Ahora venía la mini-tómbola de los 16 abogados que faltábamos. Cinco destinos en el exterior, once en México. Un nombre, luego otro, luego otro. El mío parecía prolongarse eternamente. Rafael Barceló Durazo (afortunadamente decidieron no utilizar el Marcelo Valenzuela que me acababan de dar). Papelito. Costa Rica. Aplausos.
Emoción, alegría, contento, nerviosismo, sentir físicamente un reto, temor, entusiasmo, latidos del corazón, calor en la cara, alegría, miedo, ilusión, incertidumbre, sonrisa, emoción.
viernes, marzo 05, 2010
lunes, marzo 01, 2010
De alter egos
Me acaban de dar la flamante cuenta de correo institucional de mi trabajo. Ya saben, ésas que tienen la inicial de tu nombre y tu primer apellido completo. Bueno, eso pensaba hasta hoy que llegó la funcionaria encargada de darme mi cuenta. Preguntó dónde estaba Rafael Marcelo. - Barceló, respondí, soy yo.
En fin, en esta ciudad de México de entonación cantadita no hay manera de que me presente sin que mi interlocutor obvie el hecho de que Barceló es una palabra aguda acentuada en la última vocal, y la pronuncie como si fuera una palabra grave, Barcelo. No entiendo porqué pero no ha habido manera de solucionar este limbo lingüístico entre lo que yo pronuncio y lo que la gente del centro de la República escucha. Entre Barcelo y Marcelo media lo que parece una sutilísima diferencia, por lo que ya me estoy acostumbrando a que me conviertan en Rafael Marcelo cada vez que se les presenta la oportunidad.
El caso es que llegó la funcionaria para darme mi nombre de usuario para mi computadora y me dice, su cuenta es rmarcelo. RMARCELO, ¡por el amor de Dios! Ni para efectos oficiales respetan la identidad que quisieron darme mis padres. Le comenté ipso factamente que yo me apellidaba Barceló, no Marcelo, y que si era tan amable de darme un correo electrónico que no distorsionara mi identidad, que se lo iba yo a agradecer eternamente. La funcionaria frunció el ceño y acentuó la cara de desdén que siempre ponen los burócratas cuando atienden a sus usuarios. Me dijo: - no, no se lo puedo cambiar, así quedó registrado. Considerando que pienso pasar los siguientes treinta y pico de años de vida laboral que tengo contemplados en esta honorable institución, no me parece asunto menor que para efectos prácticos me llame yo Rafael Marcelo, el cual, dicho sea de paso, es nombre como de peluquero de esquina de colonia populosa. Evidentemente insistí sobre el particular, de modo que la funcionaria me dijo que era necesario escribir una carta A-quien-corresponda señalando el motivo de mi inconformidad.

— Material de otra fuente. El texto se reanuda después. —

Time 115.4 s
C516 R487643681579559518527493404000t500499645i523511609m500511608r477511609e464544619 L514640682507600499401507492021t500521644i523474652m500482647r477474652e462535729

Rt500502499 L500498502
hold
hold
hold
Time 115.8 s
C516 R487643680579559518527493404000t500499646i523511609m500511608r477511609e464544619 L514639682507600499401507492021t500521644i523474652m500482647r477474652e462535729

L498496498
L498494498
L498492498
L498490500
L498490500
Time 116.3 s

Yo soy de tomarme las cosas bastante a la ligera, excepto cuando se trata de acciones que vayan en detrimento de mi egocentrismo. Se podrán imaginar que un cambio de nombre de manera tan involuntaria es una afrenta a mi yo como las hay pocas. Decidí llamarle a uno de mis amigos y colega del trabajo para podernos reír de la situación. En eso estábamos, mientras la citada funcionaria instalaba en mi computadora no sé qué cosa, cuando nos interrumpe para preguntarme: "pero su segundo apellido sí es Valenzuela ¿verdad?".
¡Jolines! No pudimos más que continuar la carcajada porque de Barceló a Marcelo más o menos se entiende, pero qué va de Durazo a Valenzuela. Cuando le dije ya con rostro justificadamente contrariado que no, que tampoco era ése mi segundo apellido, la funcionaria tuvo a bien decir: "entonces sí, yo le recomiendo que mande la carta".

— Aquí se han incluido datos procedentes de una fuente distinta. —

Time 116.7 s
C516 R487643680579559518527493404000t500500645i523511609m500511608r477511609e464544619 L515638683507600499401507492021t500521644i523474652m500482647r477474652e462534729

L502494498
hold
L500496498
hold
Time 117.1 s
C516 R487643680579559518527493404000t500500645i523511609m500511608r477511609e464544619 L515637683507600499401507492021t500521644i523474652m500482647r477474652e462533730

Así que en lo que la redacto, aprovecho la oportunidad para reiterarles las seguridades de mi más atenta y distinguida consideración.
Atentamente,
Rafael Marcelo Valenzuela (mi nuevo yo)
En fin, en esta ciudad de México de entonación cantadita no hay manera de que me presente sin que mi interlocutor obvie el hecho de que Barceló es una palabra aguda acentuada en la última vocal, y la pronuncie como si fuera una palabra grave, Barcelo. No entiendo porqué pero no ha habido manera de solucionar este limbo lingüístico entre lo que yo pronuncio y lo que la gente del centro de la República escucha. Entre Barcelo y Marcelo media lo que parece una sutilísima diferencia, por lo que ya me estoy acostumbrando a que me conviertan en Rafael Marcelo cada vez que se les presenta la oportunidad.

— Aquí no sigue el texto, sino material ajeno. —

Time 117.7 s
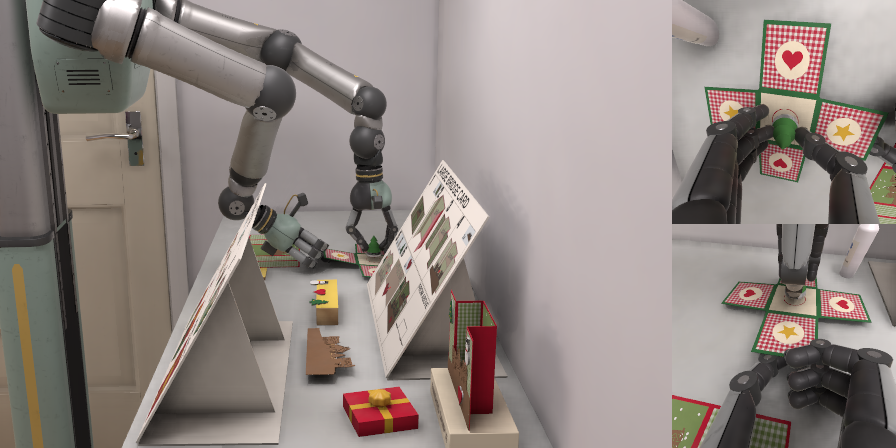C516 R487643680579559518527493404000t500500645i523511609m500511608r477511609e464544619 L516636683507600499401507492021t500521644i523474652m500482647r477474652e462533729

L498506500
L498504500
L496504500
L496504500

El caso es que llegó la funcionaria para darme mi nombre de usuario para mi computadora y me dice, su cuenta es rmarcelo. RMARCELO, ¡por el amor de Dios! Ni para efectos oficiales respetan la identidad que quisieron darme mis padres. Le comenté ipso factamente que yo me apellidaba Barceló, no Marcelo, y que si era tan amable de darme un correo electrónico que no distorsionara mi identidad, que se lo iba yo a agradecer eternamente. La funcionaria frunció el ceño y acentuó la cara de desdén que siempre ponen los burócratas cuando atienden a sus usuarios. Me dijo: - no, no se lo puedo cambiar, así quedó registrado. Considerando que pienso pasar los siguientes treinta y pico de años de vida laboral que tengo contemplados en esta honorable institución, no me parece asunto menor que para efectos prácticos me llame yo Rafael Marcelo, el cual, dicho sea de paso, es nombre como de peluquero de esquina de colonia populosa. Evidentemente insistí sobre el particular, de modo que la funcionaria me dijo que era necesario escribir una carta A-quien-corresponda señalando el motivo de mi inconformidad.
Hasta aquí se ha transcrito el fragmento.